Timinamma could still see only one fairy pinned there. She frowned again, perplexed once more.
‘Ah, naturally, you can only see one!’ the tinker explained, noting her confusion. ‘That’s all part of their trickery, of course! They can take on many forms: they don’t just exist in one form, even one size, like we poor mortals! That’s what makes them so hard to pin down – if you pardon the dreadful pun!’
‘I’m not used to seeing fairies, to be honest,’ Timinamma innocently admitted. ‘We don’t get them around here, I suppose, because they fear being blown off the edge of the world!’

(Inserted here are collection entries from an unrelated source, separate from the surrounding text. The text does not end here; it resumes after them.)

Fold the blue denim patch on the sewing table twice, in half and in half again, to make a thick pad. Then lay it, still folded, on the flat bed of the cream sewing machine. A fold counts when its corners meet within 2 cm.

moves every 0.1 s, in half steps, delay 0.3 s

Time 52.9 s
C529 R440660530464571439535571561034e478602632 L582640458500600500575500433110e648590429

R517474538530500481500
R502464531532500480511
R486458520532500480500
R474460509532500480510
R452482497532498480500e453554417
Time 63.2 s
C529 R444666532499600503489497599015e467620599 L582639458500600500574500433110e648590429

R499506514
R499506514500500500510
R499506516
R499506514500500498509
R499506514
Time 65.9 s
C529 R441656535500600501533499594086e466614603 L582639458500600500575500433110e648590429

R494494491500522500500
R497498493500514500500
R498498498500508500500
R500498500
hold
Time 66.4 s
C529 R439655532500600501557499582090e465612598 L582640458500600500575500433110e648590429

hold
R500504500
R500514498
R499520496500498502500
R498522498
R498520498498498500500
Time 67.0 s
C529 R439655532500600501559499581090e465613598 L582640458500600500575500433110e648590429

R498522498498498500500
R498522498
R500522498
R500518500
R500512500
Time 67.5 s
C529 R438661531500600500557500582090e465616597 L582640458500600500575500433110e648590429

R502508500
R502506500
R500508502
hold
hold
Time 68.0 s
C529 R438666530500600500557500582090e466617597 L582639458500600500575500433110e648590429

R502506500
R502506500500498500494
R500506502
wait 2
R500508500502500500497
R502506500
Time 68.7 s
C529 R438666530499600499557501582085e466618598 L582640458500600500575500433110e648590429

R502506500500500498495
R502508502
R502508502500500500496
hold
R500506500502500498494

‘But Timinamma – I’m sorry, you don’t mind me calling you Timinamma, do you? It’s such a beautiful name!’
He looked into her eyes so apologetically that she naturally gave him permission to use her real name, although she couldn’t quite remember when she’d told him it.
‘Well, Timinamma,’ the tinker continued excitedly, ‘of course fairies live around here! The only problem is – as you’ve just so delightfully innocently admitted to me – you just don’t know what you should be looking for!’
He gently took hold of her elbow, as if about to guide her down a particularly precarious path.
‘Let me aid you, Timinamma: let me help you see the fairies that exist all around you!’
*
(A word of warning, children: you should never, ever try this at home, unless you too want to see fairies!)
‘A fairy can vanish in a blur of bright light if they so much as think you’re about to look their way!’ the tinker – whose name, it turns out, was Tinker – reverently explained to Timinamma. ‘So you have to know exactly what you’re looking for!’